Crix Madine —dolorido, cubierto de morados y totalmente exhaustosiguió inmóvil. Tensó los puños y esperó. Con los ojos cerrados, percibió la silenciosa señal invisible que brotaba del transmisor implantado que solicitaba ayuda, suplicando la llegada inmediata de un grupo de rescate. ¿Por qué estaban tardando tanto?
Madine apretó las mandíbulas, dirigiendo una súplica mental a las naves para que se dieran prisa.
El vacío del espacio desfiló a toda velocidad junto a ellos hasta que empezó a llenarse de restos. El general Wedge Antilles se inclinó hacia adelante en el puente de mando del Yavaris y clavó la mirada en los ventanales de proa.

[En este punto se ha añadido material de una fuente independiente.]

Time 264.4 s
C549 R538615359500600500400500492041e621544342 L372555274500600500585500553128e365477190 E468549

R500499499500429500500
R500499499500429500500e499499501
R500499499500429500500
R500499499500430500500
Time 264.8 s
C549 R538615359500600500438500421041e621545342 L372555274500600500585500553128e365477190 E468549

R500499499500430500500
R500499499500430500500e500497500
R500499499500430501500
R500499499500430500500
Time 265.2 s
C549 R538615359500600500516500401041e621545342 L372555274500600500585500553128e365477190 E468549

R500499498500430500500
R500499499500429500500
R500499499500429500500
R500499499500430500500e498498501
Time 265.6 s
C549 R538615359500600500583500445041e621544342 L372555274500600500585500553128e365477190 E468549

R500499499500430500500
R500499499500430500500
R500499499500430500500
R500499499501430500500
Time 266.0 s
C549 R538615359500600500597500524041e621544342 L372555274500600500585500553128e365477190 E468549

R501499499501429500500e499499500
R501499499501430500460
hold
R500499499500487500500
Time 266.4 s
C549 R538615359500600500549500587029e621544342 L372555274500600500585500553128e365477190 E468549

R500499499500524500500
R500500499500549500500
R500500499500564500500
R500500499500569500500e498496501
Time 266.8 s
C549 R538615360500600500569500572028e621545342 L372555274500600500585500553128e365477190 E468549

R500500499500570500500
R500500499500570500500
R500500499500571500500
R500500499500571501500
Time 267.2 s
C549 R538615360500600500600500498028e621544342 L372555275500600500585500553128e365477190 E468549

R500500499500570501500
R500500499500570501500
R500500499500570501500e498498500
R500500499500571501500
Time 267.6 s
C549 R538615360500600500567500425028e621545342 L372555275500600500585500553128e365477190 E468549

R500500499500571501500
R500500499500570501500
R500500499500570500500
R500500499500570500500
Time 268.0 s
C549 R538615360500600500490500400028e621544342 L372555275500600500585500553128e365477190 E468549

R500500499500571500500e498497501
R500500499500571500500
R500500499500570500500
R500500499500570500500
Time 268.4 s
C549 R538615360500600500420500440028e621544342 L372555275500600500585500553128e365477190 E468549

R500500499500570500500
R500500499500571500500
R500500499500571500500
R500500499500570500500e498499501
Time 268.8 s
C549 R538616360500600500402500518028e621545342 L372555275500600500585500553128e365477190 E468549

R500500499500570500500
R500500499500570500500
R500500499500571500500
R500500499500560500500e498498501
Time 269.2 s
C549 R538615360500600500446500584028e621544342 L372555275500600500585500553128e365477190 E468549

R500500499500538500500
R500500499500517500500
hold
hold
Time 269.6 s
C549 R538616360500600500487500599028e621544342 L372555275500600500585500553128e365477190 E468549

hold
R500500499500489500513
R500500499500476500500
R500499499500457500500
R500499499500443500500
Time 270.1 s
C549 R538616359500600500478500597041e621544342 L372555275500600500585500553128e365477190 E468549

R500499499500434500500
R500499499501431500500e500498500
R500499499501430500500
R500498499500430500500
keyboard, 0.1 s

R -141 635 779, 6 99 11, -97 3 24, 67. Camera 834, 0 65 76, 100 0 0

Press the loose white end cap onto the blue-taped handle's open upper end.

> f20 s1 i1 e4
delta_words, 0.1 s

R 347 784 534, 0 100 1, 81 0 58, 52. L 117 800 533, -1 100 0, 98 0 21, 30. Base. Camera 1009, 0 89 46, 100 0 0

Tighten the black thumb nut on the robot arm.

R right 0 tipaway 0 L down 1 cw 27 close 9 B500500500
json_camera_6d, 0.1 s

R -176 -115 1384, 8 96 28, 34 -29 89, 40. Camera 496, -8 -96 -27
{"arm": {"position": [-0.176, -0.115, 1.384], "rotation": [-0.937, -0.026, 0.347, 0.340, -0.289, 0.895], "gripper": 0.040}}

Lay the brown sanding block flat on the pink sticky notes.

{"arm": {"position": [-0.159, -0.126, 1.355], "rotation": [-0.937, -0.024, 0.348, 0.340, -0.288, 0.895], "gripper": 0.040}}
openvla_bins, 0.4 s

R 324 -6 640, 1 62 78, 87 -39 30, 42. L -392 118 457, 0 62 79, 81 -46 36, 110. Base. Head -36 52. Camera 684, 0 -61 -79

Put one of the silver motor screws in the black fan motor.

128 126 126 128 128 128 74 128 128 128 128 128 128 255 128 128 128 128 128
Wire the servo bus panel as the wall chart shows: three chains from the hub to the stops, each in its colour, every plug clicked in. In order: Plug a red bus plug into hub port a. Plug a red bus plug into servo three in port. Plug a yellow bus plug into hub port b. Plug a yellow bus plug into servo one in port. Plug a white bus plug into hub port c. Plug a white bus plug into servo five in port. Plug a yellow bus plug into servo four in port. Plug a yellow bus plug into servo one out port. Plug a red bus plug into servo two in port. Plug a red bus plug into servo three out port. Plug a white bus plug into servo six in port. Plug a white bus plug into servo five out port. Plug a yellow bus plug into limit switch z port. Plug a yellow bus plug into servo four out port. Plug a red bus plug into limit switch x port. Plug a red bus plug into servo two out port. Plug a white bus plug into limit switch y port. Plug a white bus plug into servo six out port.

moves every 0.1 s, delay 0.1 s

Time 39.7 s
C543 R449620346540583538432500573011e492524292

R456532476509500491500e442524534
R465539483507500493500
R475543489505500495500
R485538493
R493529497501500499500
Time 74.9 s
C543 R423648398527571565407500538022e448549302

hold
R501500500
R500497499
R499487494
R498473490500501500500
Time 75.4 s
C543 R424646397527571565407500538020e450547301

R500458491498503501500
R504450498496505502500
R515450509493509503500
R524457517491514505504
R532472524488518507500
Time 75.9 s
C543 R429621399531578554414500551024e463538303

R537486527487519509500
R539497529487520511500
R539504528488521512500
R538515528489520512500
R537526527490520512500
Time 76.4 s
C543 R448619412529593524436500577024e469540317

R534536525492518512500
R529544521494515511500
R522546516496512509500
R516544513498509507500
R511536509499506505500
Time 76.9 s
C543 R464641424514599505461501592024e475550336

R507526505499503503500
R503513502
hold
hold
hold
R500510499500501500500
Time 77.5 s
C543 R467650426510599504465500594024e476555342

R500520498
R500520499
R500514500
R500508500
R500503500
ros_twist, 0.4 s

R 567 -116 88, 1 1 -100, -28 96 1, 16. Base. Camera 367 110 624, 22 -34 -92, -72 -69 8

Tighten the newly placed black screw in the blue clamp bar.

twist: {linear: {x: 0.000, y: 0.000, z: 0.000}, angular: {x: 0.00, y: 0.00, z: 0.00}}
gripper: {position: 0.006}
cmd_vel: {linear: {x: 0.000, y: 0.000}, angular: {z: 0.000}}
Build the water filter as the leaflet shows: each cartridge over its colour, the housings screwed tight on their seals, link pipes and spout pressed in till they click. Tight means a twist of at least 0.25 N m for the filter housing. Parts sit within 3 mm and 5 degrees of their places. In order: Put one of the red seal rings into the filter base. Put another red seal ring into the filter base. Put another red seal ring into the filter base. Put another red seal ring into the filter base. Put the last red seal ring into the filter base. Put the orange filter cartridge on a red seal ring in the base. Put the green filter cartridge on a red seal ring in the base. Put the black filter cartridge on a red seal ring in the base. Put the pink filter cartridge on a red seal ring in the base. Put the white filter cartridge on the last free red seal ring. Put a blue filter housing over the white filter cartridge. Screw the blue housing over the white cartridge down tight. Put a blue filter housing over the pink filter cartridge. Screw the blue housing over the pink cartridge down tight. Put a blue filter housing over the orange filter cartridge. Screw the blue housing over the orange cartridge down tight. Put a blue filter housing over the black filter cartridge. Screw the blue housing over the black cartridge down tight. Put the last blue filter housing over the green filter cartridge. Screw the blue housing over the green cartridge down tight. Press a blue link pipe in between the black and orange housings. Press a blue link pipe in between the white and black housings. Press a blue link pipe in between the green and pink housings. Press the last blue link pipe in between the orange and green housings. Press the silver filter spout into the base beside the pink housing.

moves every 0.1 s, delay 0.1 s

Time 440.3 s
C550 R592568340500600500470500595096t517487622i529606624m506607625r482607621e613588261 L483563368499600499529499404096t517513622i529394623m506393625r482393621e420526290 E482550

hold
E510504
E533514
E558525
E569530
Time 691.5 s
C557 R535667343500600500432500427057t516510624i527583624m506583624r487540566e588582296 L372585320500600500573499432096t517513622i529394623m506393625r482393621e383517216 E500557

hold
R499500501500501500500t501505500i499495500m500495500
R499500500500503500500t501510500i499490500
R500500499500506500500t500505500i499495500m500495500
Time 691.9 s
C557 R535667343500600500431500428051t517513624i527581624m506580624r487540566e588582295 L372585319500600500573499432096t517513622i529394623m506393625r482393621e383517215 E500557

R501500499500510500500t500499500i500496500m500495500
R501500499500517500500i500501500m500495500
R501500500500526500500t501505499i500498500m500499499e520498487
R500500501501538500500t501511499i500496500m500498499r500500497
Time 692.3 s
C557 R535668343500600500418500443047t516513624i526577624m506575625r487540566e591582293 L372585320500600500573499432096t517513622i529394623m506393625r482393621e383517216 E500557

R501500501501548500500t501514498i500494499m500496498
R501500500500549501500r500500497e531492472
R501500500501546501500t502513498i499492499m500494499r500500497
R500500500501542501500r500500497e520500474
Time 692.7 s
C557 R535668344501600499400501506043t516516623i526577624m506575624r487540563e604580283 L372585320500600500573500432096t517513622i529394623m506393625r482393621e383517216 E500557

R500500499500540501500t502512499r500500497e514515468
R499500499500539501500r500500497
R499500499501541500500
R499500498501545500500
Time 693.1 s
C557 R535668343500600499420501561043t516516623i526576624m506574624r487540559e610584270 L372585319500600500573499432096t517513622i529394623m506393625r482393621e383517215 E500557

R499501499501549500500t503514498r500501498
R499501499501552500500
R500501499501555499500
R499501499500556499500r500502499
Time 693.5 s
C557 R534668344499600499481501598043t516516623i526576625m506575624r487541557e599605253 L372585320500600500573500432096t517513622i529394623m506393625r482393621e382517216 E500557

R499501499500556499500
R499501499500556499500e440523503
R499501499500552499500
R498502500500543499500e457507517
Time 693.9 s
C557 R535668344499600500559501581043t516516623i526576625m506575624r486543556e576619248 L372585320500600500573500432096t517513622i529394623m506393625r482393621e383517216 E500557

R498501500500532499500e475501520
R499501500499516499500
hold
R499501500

—Vamos... —murmuró—. ¡Vamos!
Qwi Xux frunció los labios junto a él, captando su ansiedad y compartiéndola.
—¿Seguimos a velocidad máxima? —le preguntó Wedge al timonel.
—Vamos todo lo deprisa que podemos, señor —respondió el joven oficial—. Pero nos acercamos a una zona bastante peligrosa... La señal del general Madine nos está llevando directamente al cinturón de asteroides de Hoth.
Acompañado por la fragata de asalto
Dodonna
de su ala de la flota, Wedge clavó la mirada en la proa del Yavaris, que avanzaba velozmente hacia el cinturón de asteroides.
—Escudos a máxima potencia —ordenó.
—Muy bien, señor —replicó el timonel—. Pero no estoy seguro de que avanzar a velocidad máxima en una zona tan peligrosa para la navegación sea muy buena idea.